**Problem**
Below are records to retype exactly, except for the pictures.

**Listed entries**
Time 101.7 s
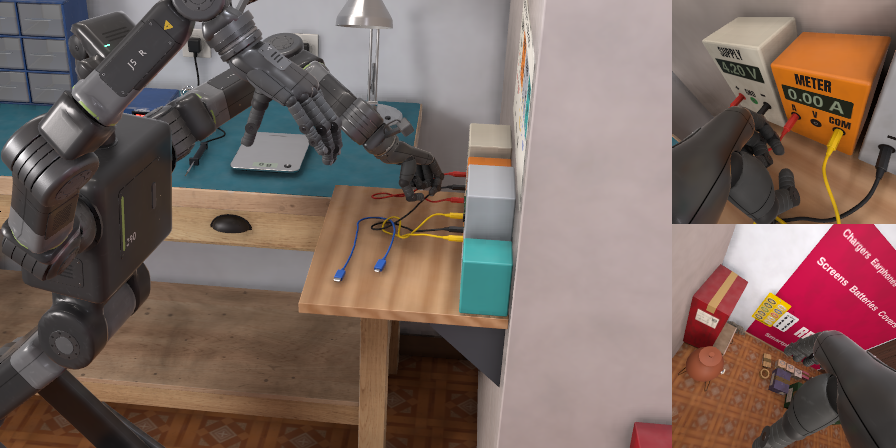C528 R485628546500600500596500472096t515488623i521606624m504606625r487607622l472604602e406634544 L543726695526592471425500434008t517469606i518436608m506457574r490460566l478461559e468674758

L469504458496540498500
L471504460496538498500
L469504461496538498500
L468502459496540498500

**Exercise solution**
Time 101.7 s
C528 R485628546500600500596500472096t515488623i521606624m504606625r487607622l472604602e406634544 L543726695526592471425500434008t517469606i518436608m506457574r490460566l478461559e468674758

L469504458496540498500
L471504460496538498500
L469504461496538498500
L468502459496540498500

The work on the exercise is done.